Sergio Romano, Corriere della Sera 18/12/2009, 18 dicembre 2009
LETTERE
Ho pensato di inoltrare a lei la corrispondenza con l’amico e collega Frank Grossi. Frank, vecchio e battagliero avvocato americano, dà una lettura un po’ meno superficiale del nostro sistema di giustizia penale; una lettura che probabilmente non suscita grandi simpatie al di là dell’oceano. Chissà che la sua opinione non riesca a trovare spazio, nonostante l’ostacolo della lingua, sulla sua rubrica.
Luca Ferrari
luca.ferrari@cbalex.it
Caro Ferrari,
Lei ci ha mandato con la sua lettera due lunghi testi. Il primo è un articolo di Liz Robbins apparso nel New York Times del 5 dicembre sotto il titolo «Un’americana nell’ingranaggio della giustizia italiana ». Il secondo è la risposta di un avvocato italo-americano, Frank Grossi, che il quotidiano, tuttavia, non avrebbe pubblicato. I due testi sono troppo lunghi per essere pubblicati integralmente, ma sono entrambi interessanti. Cercherò di riassumerli.
Robbins descrive il processo di Perugia e ricorda le maggiori critiche sollevate dagli osservatori americani: troppo lungo, troppo indiziario, troppo mediatico, troppo pregiudizialmente fondato sul ritratto morale di Amanda Knox, troppo influenzato dai sentimenti e dalle emozioni della pubblica opinione. Inframmezzati nell’articolo vi sono i pareri di due personalità americane: il professore George P. Fletcher della Columbia University di New York, e Alan Dershowitz, avvocato e professore universitario, molto noto tra l’altro per il suo ruolo nel caso von Bülow, una delle più famose e discusse vicende giudiziarie americane degli ultimi anni (ne fecero un film). Fletcher non ritiene che la sentenza di Perugia nasconda sentimenti anti- americani, ma la considera «uno scandalo di prima grandezza» e la spiega sostenendo che il nostro sistema giudiziario non ha «adattato correttamente» il sistema giudiziario americano: una frase da cui si desume che la giustizia degli Stati Uniti dovrebbe essere un modello di riferimento per la giustizia di altri Paesi. Dershowitz, invece, sembra essere più informato. Conosce il ruolo dei giudici popolari nel nostro processo e ricorda che il sistema italiano dell’appello, diverso da quello americano, potrebbe giovare ad Amanda Knox: perché il processo, in quella sede, «va più a fondo» (more probing).

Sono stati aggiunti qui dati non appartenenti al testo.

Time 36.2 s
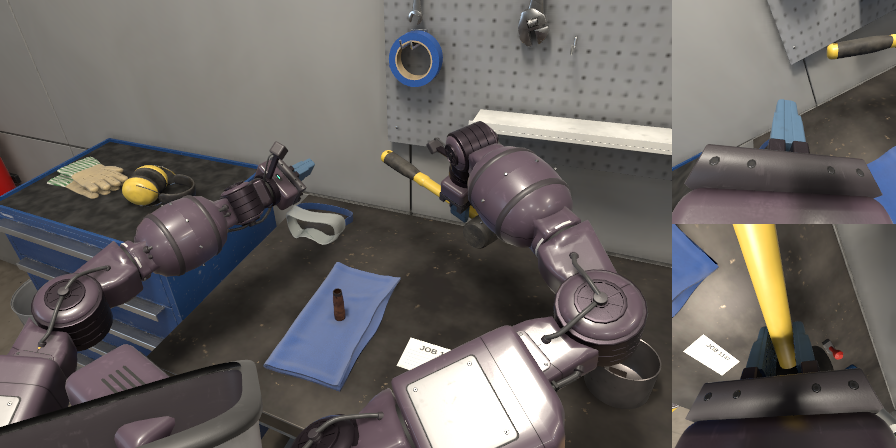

Il testo di Frank Grossi invece è un’appassionata arringa per la difesa del sistema giudiziario italiano. L’autore ricorda che il processo contro O. J. Simpson (il giocatore nero accusato di avere ucciso la moglie e il suo amante) durò quindici mesi e terminò con una discutibile assoluzione. Anche negli Stati Uniti, continua Frank Grossi, si celebrano processi indiziari. E anche negli Stati Uniti la giuria tiene conto delle caratteristiche morali dell’imputato. Ma la stoccata più penetrante concerne il reclutamento dei giudici nei due Paesi. Mentre quelli degli Stati Uniti possono essere eletti con campagne elettorali finanziate dagli avvocati che dovranno patrocinare nei loro tribunali, i magistrati italiani sono scelti con difficili concorsi. Non basta. Le sentenze italiane vengono accuratamente motivate e sono generalmente più umane di quelle emanate negli Stati Uniti. Se fosse stata condannata in America, conclude Frank Grossi, Amanda Knox avrebbe rischiato la sedia elettrica.
Aggiungo, caro Ferrari, che ho letto l’arringa di Frank Grossi con molto piacere, ma anche con un piccolo timore. Non vorrei che desse a qualche nostro magistrato l’occasione per sostenere che il nostro sistema non ha bisogno di riforme.